The Inspector General of the Justice Department studied the 19,000 messages that went missing from FBI records but ultimately concluded that a technical glitch was to blame. Each message was later recovered.

Mueller was clear in his response: It was not in his purview.

Ahead of and throughout today’s hearing, Trump lashed out at Mueller on Twitter.

“So Democrats and others can illegally fabricate a crime, try pinning it on a very innocent President, and when he fights back against this illegal and treasonous attack on our Country, they call it Obstruction,” Trump tweeted at 3:50 a.m. “Wrong! Why didn’t Robert Mueller investigate the investigators?”

The Trump 2020 campaign went on the defensive Wednesday as well.

“Robert Mueller confirmed what we already knew: no collusion, no obstruction and the way President Trump has been treated is unprecedented,” Trump’s campaign manager Brad Parscale said in an email blast.

Parscale bemoaned that Mueller’s $25 million investigation cost taxpayers “tens of millions,” but omitted the profit that the probe saw in seizing $46 million worth of assets from former Trump campaign chairman Paul Manafort.

Though the president had insisted this week he would not watch the hearing, his public schedule was cleared until 4 p.m. Among his tweets today, Trump asked why Mueller failed to investigate himself and others like former FBI Director James Comey.

Mueller interviewed Comey in 2017 for several hours. with a focus on notes Comey wrote for himself after each interaction with the president. After Trump fired Comey in May 2017, the president first claimed it was because of his handling of the email-server investigation into former Secretary of State Hillary Clinton.
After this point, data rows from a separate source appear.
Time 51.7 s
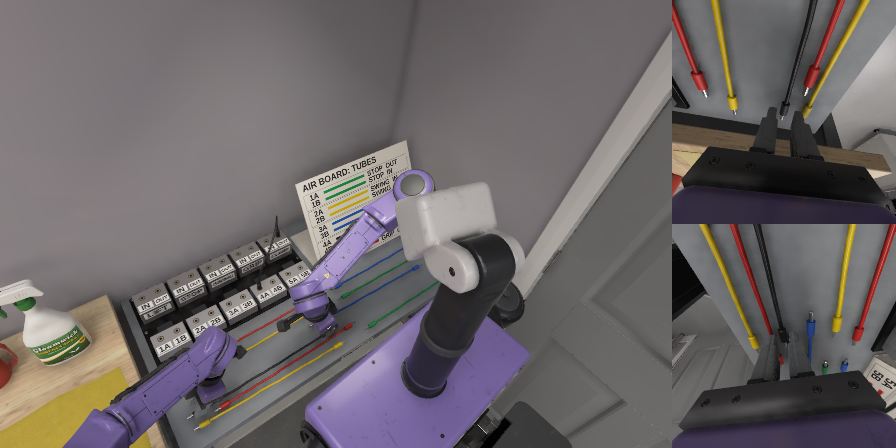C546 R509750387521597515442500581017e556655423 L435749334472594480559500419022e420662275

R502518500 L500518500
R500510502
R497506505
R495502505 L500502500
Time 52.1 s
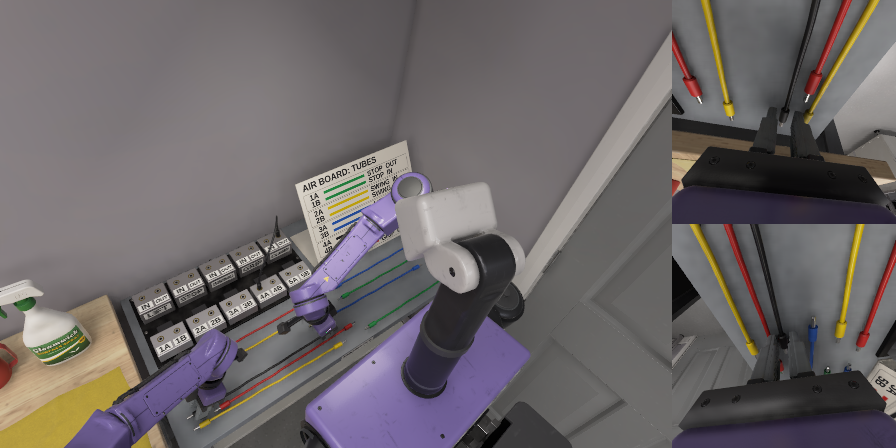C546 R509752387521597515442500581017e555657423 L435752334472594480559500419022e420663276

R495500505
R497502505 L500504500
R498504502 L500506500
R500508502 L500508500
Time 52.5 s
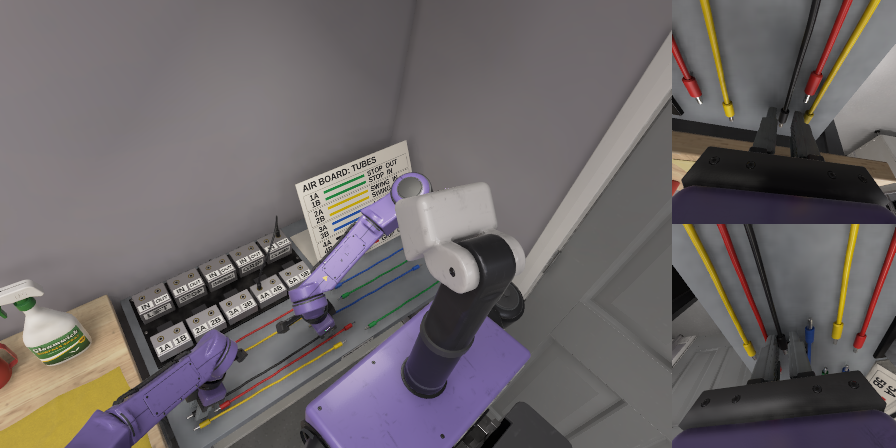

Changing that story later, however, Trump told NBC’s Lester Holt he fired Comey because “this Russia thing with Trump and Russia is a made-up story.”

The president also expressed frustration Tuesday that Aaron Zebley, the special counsel’s deputy during the probe, will attend the hearing and provide advice to Mueller during the course of questioning.

“It was NEVER agreed that Robert Mueller could use one of his many Democrat Never Trumper lawyers to sit next to him and help him with his answers,” Trump tweeted. “This was specifically NOT agreed to and I would NEVER have agreed to it. The Greatest Witch Hunt in U.S. history, by far!”

Zebley’s attendance at the hearing was finalized late Tuesday, but Zebley’s spokesman Jim Popkin said the plan to have Zebley accompany Mueller was in the works more than a week ago.

Ahead of Mueller’s testimony, Politico/Morning Consult published a poll Wednesday that says more Democrats are now expressing skepticism of the report. Approximately 42% of Democrats and 42% of Republicans polled Wednesday both felt the investigation was handled unfairly.

As for public opinion of the president himself, a Fox News survey released Wednesday says 49% of those polled felt nothing Mueller would say would change the way they feel about him. Just 23% said there was a “small chance” it would change their perception of the president.

On impeachment, according to the Fox poll, 42% of those surveyed said Trump should be impeached, compared with 45% who said he should not be.